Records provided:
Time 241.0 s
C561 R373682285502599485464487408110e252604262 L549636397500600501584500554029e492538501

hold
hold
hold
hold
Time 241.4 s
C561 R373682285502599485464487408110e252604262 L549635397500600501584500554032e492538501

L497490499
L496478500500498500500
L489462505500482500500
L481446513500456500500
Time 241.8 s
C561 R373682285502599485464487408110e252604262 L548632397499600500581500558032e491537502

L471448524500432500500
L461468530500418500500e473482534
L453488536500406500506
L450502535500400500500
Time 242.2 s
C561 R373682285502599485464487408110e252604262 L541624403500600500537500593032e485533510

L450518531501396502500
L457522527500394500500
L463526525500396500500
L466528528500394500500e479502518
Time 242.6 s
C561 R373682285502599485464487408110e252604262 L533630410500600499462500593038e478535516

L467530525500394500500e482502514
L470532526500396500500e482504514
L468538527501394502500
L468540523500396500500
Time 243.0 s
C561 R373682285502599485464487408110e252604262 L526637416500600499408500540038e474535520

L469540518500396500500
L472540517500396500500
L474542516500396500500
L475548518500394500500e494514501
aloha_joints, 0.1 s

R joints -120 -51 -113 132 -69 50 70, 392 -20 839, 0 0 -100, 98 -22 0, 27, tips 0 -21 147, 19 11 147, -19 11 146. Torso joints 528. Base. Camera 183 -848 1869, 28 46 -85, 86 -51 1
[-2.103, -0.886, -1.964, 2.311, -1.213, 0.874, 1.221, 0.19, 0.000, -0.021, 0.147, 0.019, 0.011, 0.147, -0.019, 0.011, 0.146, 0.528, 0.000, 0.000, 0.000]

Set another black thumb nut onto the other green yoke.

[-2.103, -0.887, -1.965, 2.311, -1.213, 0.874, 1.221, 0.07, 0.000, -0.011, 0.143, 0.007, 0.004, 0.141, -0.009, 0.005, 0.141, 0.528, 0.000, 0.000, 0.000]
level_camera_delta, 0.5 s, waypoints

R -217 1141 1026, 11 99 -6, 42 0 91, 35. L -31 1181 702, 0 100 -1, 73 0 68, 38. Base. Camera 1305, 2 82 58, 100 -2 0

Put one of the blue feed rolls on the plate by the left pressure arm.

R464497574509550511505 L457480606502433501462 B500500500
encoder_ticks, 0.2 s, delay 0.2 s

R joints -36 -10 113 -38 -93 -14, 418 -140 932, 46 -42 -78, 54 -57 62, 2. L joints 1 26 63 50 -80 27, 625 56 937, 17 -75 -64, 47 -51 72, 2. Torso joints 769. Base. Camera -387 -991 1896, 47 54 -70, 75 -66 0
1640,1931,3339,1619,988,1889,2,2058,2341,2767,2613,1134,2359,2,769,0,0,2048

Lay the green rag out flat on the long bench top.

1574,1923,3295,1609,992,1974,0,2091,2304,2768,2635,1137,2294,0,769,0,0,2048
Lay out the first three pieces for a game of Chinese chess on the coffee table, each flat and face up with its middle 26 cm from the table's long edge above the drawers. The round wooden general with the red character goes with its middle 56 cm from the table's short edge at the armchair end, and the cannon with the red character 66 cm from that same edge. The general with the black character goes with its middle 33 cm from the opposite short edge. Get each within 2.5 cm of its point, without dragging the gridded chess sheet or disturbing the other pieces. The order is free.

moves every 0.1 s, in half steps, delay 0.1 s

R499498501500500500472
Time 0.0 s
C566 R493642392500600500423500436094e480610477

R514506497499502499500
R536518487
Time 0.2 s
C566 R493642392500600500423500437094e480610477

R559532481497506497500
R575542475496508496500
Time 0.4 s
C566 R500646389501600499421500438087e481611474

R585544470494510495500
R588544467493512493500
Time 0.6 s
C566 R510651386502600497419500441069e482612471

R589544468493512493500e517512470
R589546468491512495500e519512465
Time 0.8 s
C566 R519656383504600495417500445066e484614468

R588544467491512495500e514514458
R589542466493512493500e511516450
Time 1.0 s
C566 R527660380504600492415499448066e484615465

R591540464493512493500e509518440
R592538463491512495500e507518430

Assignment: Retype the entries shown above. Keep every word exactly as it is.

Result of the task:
Time 241.0 s
C561 R373682285502599485464487408110e252604262 L549636397500600501584500554029e492538501

hold
hold
hold
hold
Time 241.4 s
C561 R373682285502599485464487408110e252604262 L549635397500600501584500554032e492538501

L497490499
L496478500500498500500
L489462505500482500500
L481446513500456500500
Time 241.8 s
C561 R373682285502599485464487408110e252604262 L548632397499600500581500558032e491537502

L471448524500432500500
L461468530500418500500e473482534
L453488536500406500506
L450502535500400500500
Time 242.2 s
C561 R373682285502599485464487408110e252604262 L541624403500600500537500593032e485533510

L450518531501396502500
L457522527500394500500
L463526525500396500500
L466528528500394500500e479502518
Time 242.6 s
C561 R373682285502599485464487408110e252604262 L533630410500600499462500593038e478535516

L467530525500394500500e482502514
L470532526500396500500e482504514
L468538527501394502500
L468540523500396500500
Time 243.0 s
C561 R373682285502599485464487408110e252604262 L526637416500600499408500540038e474535520

L469540518500396500500
L472540517500396500500
L474542516500396500500
L475548518500394500500e494514501
aloha_joints, 0.1 s

R joints -120 -51 -113 132 -69 50 70, 392 -20 839, 0 0 -100, 98 -22 0, 27, tips 0 -21 147, 19 11 147, -19 11 146. Torso joints 528. Base. Camera 183 -848 1869, 28 46 -85, 86 -51 1
[-2.103, -0.886, -1.964, 2.311, -1.213, 0.874, 1.221, 0.19, 0.000, -0.021, 0.147, 0.019, 0.011, 0.147, -0.019, 0.011, 0.146, 0.528, 0.000, 0.000, 0.000]

Set another black thumb nut onto the other green yoke.

[-2.103, -0.887, -1.965, 2.311, -1.213, 0.874, 1.221, 0.07, 0.000, -0.011, 0.143, 0.007, 0.004, 0.141, -0.009, 0.005, 0.141, 0.528, 0.000, 0.000, 0.000]
level_camera_delta, 0.5 s, waypoints

R -217 1141 1026, 11 99 -6, 42 0 91, 35. L -31 1181 702, 0 100 -1, 73 0 68, 38. Base. Camera 1305, 2 82 58, 100 -2 0

Put one of the blue feed rolls on the plate by the left pressure arm.

R464497574509550511505 L457480606502433501462 B500500500
encoder_ticks, 0.2 s, delay 0.2 s

R joints -36 -10 113 -38 -93 -14, 418 -140 932, 46 -42 -78, 54 -57 62, 2. L joints 1 26 63 50 -80 27, 625 56 937, 17 -75 -64, 47 -51 72, 2. Torso joints 769. Base. Camera -387 -991 1896, 47 54 -70, 75 -66 0
1640,1931,3339,1619,988,1889,2,2058,2341,2767,2613,1134,2359,2,769,0,0,2048

Lay the green rag out flat on the long bench top.

1574,1923,3295,1609,992,1974,0,2091,2304,2768,2635,1137,2294,0,769,0,0,2048
Lay out the first three pieces for a game of Chinese chess on the coffee table, each flat and face up with its middle 26 cm from the table's long edge above the drawers. The round wooden general with the red character goes with its middle 56 cm from the table's short edge at the armchair end, and the cannon with the red character 66 cm from that same edge. The general with the black character goes with its middle 33 cm from the opposite short edge. Get each within 2.5 cm of its point, without dragging the gridded chess sheet or disturbing the other pieces. The order is free.

moves every 0.1 s, in half steps, delay 0.1 s

R499498501500500500472
Time 0.0 s
C566 R493642392500600500423500436094e480610477

R514506497499502499500
R536518487
Time 0.2 s
C566 R493642392500600500423500437094e480610477

R559532481497506497500
R575542475496508496500
Time 0.4 s
C566 R500646389501600499421500438087e481611474

R585544470494510495500
R588544467493512493500
Time 0.6 s
C566 R510651386502600497419500441069e482612471

R589544468493512493500e517512470
R589546468491512495500e519512465
Time 0.8 s
C566 R519656383504600495417500445066e484614468

R588544467491512495500e514514458
R589542466493512493500e511516450
Time 1.0 s
C566 R527660380504600492415499448066e484615465

R591540464493512493500e509518440
R592538463491512495500e507518430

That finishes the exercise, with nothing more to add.